You're right. I thought early if-conversion was multiplying the cost of each path by its weight. We aren't doing that. Instead we're taking a do-no-harm approach of estimating critical path increase without considering probability. It's actually more consistent with your approach.

> I'm sure they could be adapted to something more sophisticated, but these heuristics are notoriously hard to tune. There is value in a simple model. You say that your approach is simple, but I would have to think hard about handling block frequencies that are inconsistent with their immediate branch probabilities.
> 
> If they were inconsistent, I would agree. But they are in fact consistent and additive. They even preserve information during CFG merge points. The only difference is that they scale (both up and down) relative to the bias of a branch (probability's delta from the mean) rather than relative to the flat probability.
> 
> So I don't think this makes the computation, propagation or mathematical model more complex. What it does is shift it from a flow frequency modeling to biased branch modeling.

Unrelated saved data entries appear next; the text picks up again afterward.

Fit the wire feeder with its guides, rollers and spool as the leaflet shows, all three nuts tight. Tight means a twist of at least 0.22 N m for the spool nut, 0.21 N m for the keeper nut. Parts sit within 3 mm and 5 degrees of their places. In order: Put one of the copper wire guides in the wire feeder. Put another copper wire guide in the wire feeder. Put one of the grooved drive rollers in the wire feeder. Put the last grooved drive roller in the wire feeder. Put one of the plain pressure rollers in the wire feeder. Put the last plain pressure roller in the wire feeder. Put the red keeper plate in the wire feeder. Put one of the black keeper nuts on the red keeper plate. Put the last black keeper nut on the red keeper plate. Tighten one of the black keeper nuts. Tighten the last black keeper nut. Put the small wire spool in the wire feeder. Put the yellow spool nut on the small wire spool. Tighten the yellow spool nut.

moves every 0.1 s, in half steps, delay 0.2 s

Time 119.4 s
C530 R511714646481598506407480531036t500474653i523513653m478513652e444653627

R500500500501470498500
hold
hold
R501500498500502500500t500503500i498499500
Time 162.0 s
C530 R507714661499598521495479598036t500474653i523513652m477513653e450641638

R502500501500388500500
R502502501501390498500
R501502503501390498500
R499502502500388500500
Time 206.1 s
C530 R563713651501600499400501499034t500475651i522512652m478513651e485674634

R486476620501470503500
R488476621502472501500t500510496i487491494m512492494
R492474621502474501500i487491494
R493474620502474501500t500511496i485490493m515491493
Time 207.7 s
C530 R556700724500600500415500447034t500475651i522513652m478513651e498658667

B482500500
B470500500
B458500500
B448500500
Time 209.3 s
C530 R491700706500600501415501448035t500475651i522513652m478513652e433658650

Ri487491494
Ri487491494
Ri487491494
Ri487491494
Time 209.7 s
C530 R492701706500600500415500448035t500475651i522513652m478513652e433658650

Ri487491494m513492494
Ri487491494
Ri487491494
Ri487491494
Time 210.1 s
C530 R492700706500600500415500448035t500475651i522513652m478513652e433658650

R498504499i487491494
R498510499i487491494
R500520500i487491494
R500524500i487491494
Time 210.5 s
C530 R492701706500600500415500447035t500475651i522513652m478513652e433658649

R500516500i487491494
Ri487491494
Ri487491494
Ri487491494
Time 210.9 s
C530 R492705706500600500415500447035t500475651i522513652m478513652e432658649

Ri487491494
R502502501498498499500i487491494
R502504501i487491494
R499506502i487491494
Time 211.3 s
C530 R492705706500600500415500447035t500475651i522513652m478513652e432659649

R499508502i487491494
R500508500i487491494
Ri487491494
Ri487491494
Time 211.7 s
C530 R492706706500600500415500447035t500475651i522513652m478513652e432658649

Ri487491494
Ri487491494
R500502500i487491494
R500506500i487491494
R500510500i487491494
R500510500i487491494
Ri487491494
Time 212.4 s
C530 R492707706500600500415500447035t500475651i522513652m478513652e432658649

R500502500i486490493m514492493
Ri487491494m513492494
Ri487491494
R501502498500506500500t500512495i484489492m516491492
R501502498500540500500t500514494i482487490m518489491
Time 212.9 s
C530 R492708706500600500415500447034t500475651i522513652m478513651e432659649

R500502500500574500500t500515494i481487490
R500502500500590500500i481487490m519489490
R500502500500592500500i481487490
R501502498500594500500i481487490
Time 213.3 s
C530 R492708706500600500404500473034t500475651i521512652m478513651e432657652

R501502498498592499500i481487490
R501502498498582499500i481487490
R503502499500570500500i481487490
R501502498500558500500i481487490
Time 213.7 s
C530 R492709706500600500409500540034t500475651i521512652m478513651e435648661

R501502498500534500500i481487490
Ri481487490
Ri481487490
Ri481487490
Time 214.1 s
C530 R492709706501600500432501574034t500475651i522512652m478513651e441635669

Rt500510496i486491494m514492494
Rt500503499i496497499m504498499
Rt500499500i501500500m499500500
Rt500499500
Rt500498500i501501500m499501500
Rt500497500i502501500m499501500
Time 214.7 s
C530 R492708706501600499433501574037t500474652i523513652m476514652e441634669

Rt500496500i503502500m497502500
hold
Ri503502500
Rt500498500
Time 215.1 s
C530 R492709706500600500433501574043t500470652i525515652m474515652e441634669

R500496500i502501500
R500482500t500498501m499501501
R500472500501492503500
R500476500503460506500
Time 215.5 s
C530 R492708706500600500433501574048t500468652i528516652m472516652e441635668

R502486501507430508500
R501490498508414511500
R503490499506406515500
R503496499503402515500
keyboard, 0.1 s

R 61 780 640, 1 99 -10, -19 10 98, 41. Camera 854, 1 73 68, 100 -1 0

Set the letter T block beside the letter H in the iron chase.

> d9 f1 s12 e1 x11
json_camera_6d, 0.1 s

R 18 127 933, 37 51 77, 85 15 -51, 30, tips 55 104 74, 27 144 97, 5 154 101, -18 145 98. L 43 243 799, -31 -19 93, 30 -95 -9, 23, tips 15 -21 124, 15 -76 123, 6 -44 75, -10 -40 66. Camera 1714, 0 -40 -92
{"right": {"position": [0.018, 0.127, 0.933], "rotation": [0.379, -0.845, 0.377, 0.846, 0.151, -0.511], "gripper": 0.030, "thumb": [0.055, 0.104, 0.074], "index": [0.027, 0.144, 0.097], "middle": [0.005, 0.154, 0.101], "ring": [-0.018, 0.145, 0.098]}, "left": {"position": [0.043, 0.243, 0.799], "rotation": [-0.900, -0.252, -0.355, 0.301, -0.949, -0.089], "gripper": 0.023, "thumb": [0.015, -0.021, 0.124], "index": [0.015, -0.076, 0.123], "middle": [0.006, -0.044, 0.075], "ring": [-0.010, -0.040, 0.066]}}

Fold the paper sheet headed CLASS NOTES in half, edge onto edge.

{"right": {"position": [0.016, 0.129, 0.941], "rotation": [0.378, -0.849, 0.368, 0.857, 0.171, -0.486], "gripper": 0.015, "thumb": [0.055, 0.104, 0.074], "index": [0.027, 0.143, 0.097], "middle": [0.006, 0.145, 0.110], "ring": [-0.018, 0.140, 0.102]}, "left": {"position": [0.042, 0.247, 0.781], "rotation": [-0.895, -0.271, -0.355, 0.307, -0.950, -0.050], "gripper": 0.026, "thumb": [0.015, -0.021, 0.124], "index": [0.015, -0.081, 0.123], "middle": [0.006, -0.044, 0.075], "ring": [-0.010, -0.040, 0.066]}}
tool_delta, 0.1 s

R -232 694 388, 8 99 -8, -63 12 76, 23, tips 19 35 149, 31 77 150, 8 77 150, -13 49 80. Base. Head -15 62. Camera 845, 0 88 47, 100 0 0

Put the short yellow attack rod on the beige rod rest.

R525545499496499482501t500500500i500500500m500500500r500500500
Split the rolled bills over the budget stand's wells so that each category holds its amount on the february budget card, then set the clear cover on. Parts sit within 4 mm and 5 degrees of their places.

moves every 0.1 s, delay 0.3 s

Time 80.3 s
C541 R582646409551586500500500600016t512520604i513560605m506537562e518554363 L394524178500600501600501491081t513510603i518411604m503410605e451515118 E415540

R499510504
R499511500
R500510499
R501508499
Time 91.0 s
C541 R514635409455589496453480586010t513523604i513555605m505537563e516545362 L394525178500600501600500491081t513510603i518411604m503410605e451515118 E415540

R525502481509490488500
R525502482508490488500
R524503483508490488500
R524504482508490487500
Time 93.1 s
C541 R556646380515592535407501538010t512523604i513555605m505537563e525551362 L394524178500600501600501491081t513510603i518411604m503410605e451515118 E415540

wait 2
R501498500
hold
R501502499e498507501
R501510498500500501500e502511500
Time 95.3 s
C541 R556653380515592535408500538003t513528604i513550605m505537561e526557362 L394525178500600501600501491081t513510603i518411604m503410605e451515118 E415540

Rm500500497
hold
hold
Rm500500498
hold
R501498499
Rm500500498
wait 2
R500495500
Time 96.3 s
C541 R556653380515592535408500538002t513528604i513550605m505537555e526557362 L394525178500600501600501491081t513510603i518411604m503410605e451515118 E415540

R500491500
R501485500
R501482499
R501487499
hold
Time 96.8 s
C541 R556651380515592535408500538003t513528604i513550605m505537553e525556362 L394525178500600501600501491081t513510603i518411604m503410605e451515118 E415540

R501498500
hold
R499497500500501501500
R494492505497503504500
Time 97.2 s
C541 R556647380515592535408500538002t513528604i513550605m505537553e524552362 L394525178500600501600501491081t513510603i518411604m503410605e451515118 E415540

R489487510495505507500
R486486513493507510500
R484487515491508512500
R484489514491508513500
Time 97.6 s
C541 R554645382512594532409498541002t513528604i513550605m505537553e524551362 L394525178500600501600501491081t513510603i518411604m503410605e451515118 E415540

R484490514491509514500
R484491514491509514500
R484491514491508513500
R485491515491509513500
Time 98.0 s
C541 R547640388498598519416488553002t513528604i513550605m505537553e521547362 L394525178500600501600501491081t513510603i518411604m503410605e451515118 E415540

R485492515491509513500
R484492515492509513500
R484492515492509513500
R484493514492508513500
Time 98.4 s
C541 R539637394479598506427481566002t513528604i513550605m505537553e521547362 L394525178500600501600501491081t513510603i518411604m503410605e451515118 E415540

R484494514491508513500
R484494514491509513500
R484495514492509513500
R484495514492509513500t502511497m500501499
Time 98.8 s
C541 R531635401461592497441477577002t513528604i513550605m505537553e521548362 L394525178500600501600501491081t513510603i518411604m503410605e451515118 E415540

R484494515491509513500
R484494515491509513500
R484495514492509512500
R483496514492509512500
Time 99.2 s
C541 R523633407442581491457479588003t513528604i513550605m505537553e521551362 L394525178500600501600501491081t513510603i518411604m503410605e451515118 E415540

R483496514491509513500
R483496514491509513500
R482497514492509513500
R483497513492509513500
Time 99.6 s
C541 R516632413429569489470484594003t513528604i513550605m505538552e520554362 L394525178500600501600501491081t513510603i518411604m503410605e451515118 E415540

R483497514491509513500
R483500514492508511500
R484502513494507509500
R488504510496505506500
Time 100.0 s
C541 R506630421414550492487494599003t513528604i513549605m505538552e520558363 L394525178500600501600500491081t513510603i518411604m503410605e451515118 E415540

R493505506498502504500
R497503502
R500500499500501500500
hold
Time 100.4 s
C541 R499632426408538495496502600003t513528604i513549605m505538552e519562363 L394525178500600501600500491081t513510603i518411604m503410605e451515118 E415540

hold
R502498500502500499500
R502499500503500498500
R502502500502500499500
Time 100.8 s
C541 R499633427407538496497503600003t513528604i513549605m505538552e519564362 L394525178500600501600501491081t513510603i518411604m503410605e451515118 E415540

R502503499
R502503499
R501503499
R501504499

That is certainly a change and worth justifying, I just don't want you to imagine it as having more impact than it does.
> 
> So the question is: why do you really need more sophistication?
> 
> Part of you problem is that you're looking at frequency relative to the entry block when you should be looking at frequency relative to the region being optimized. When deciding to unroll, compare the loop header with the preheader.
> 
> Actually, I did that already. ;] I really thought that would work back when we were first discussing how to use block frequencies and have not forgotten it. However, that doesn't actually capture the the frequency relative to the region. I think an example is best. Let's imagine that in my CFG above "E1" is a loop preheader. There is some loop header below it in the CFG that I hadn't reached yet.
> 
> The first thing to realize is that the heuristic we want is not how hot (or cold) the loop header is relative to the preheader. That tells us, once we execute this loop, how many times are we likely to take the backedge (or for a nested loop, one of the backedges). But this number may be correctly be arbitrarily large if we have a loop in a cold region which when executed loops for a very long time. What we actually want to check for is how frequently we enter the loop from outside the loop at all.
> 
> So the test is how "hot" is the loop preheader relative to its "region". Now, if the loop preheader is nested inside of another loop, we might usefully compare the inner loop's preheader to the outer loop's header and get a useful metric of "hot" or "cold". But what happens when we are trying to test for this in the outer most loop? We need some way to define a "region" of the function body itself then. There are a bunch of viable definitions. The one which maps to the loop header for a loop nest is the function entry block. However, that is the precise circumstance that doesn't work -- in a branch program, most blocks are "cold" relative to the function entry if we simply trust the block frequency.
> 
> Now, there are other ways to define a "region". I mentioned one as an alternative to my proposal -- we could look at block frequencies only relative to the root of their domtree. Another would be to use SESE regions, or any number of others. However, they all have the problem that we must do substantial work and add substantial complexity and sophistication to compute the region, the frequency for that region, and then compare ours against it.
> 
> As a practical matter, they also have the problem of accumulating significant error rapidly due to continual division of the entry frequency. My proposal actually mitigates such problems significantly.
> 
> 
> I think you're trying to avoid unrolling even high trip count loops that are  seldom reached, and you're using a non-negligible frequency for "cold" code (e.g. > 2^-10). In that case it sounds like we need a static heuristic to handle the pattern of chains of branches with no CFG merge. The fall-thru path should be > 0.5.
> 
> I'm really not looking at a single problem or solution. There are a wide variety of consumers of profile information that want to specially handle both cold and hot regions of a function. Looking at the frequencies as they exist today, these transformations cannot conclude either cold or hot for a region of code from them. We need something better.
> 
> If we had any static heuristic that was good at predicting *which* long chain should be >0.5 probability, we would be using it already. The problem is that there is no single idea of "fallthrough". We canonicalize the branches, and even programmers cannot make up their mind. Is the early exit the fast-path or is the early exit the error handling? Both patterns exist widely. If we have raw profile information, then yes, this is *much* less of a problem because we will actually know what direction all of the predictable branches in the program actually take. But our analyses currently are deceptive in the absence of strong profile information by giving the impression that the resulting branches are *unpredictable* instead of being predictable and unknown.
> 
> So, I think this is a cool idea. If I better understood how it worked I might be less concerned about the complexity. I'm not very convinced that it is necessary yet.
> 
> Ok, for the necessity, simply take any function from a simple benchmark, and look at its static block frequencies. Arnold posted a great example from libquantum. Here we have the most boring code (1 loop in a tiny basic block) and in a boring benchmark that is completely predictable. Yet still, we think that the loop is reached less than 20% of the times that the function is called. That just doesn't make sense.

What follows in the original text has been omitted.